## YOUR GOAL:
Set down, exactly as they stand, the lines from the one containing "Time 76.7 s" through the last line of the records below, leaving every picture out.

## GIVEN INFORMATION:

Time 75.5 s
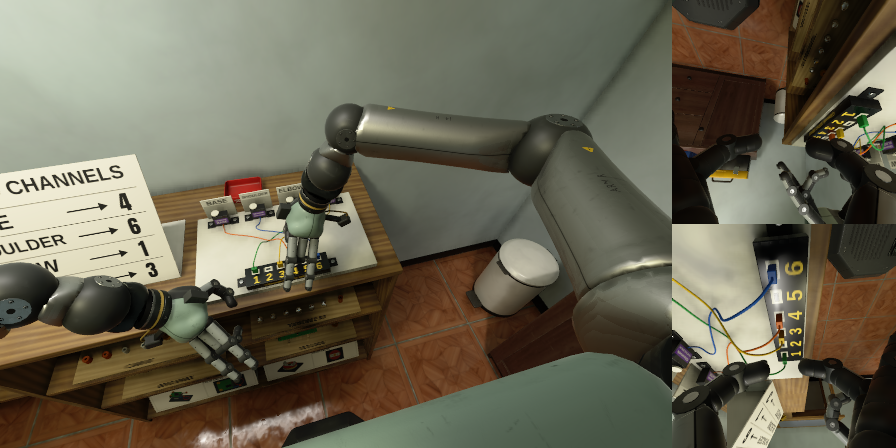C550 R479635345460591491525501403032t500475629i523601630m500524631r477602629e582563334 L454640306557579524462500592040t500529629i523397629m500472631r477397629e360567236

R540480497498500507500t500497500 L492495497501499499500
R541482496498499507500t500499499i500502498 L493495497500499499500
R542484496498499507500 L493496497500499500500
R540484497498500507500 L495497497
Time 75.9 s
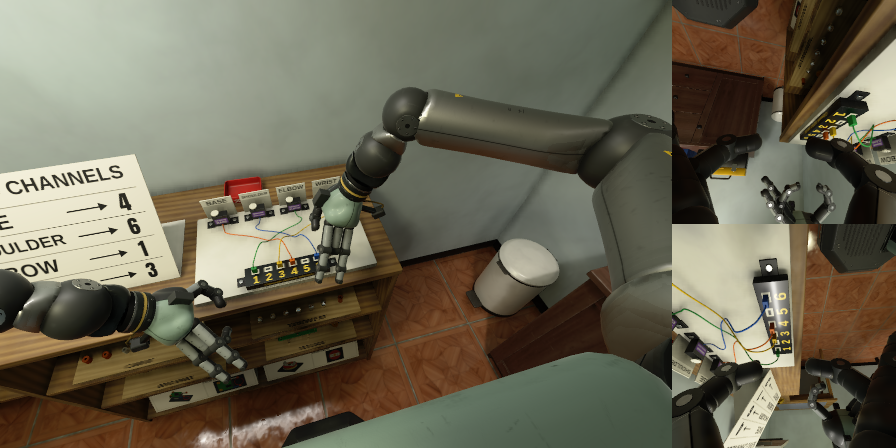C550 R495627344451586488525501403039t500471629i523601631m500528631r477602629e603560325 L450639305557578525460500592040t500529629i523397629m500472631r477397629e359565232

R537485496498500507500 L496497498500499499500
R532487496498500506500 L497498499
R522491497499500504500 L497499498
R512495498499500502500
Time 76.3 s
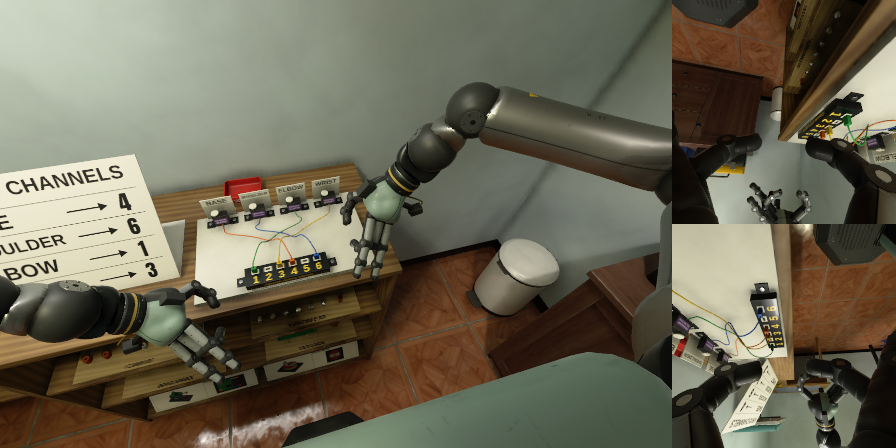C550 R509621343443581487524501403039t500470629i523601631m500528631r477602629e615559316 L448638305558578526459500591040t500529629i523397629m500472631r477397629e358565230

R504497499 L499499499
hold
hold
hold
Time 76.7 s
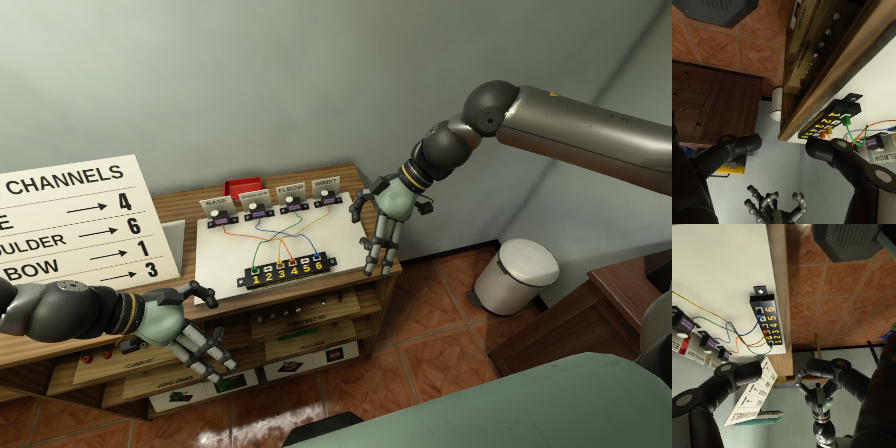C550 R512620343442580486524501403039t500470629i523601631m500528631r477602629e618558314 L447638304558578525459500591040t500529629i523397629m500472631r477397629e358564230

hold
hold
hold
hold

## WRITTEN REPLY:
Time 76.7 s
C550 R512620343442580486524501403039t500470629i523601631m500528631r477602629e618558314 L447638304558578525459500591040t500529629i523397629m500472631r477397629e358564230

hold
hold
hold
hold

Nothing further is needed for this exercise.